Nonreciprocal Easement. Easements in CC&Rs that are not reciprocal do not qualify as common areas. For example, “Every Member of the Association shall have a non-exclusive easement for use and enjoyment of the Recreational Facilities and any improvements thereon or open space areas therein, which shall be appurtenant to and pass with title to each Lot, subject to all of the easements, covenants, conditions, restrictions and other provisions contained in the Declarations and this Master Declaration.” This does not create a reciprocal easement because there is not a shared burden. The members’ properties are not burdened by an easement—only the recreation facility is burdened by an easement. (Cheveldave v. Tri Palms Unified Owners Association (2018) 27 Cal.App.5th 1202, 1215.)
Maintenance Requirement. Another element to evaluate in determining whether a reciprocal easement qualifies as common area is whether it is owned by the association or in common by owners and whether it is sufficiently defined to be maintained.

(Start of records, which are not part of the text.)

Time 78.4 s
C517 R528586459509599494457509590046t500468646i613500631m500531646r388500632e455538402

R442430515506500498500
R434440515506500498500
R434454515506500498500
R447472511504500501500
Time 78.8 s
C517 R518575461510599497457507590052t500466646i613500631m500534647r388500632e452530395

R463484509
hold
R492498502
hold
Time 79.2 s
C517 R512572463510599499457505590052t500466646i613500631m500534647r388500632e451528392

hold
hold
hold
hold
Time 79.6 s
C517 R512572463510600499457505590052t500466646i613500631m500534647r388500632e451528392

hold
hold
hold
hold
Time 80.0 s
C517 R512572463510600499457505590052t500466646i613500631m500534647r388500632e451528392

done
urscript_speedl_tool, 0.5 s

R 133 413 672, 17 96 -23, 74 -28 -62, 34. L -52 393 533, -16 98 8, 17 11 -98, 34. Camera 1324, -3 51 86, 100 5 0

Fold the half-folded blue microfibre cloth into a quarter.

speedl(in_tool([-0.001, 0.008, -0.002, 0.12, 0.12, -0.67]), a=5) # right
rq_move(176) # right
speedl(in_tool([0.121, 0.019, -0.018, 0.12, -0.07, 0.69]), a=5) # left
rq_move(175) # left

Civil Code § 4175 states:
“Planned development” means a real property development…having either or both of the following features: (a) Common area that is owned either by an association or in common by the owners of the separate interests who possess appurtenant rights to the beneficial use and enjoyment of the common area. (b) Common area and an association that maintains the common area with the power to levy assessments that may become a lien upon the separate interests in accordance with Article 2 (commencing with Section 5650) of Chapter 8.
Drainage easements between lots are held by adjacent lot owners and are not owned by the association or in common by members of the association. Because they are held by adjacent owners, they are maintained by those owners, not the association. As such, they do not meet the definition of common area and cannot be used to convert a non-CID development into a Davis-Stirling common interest development.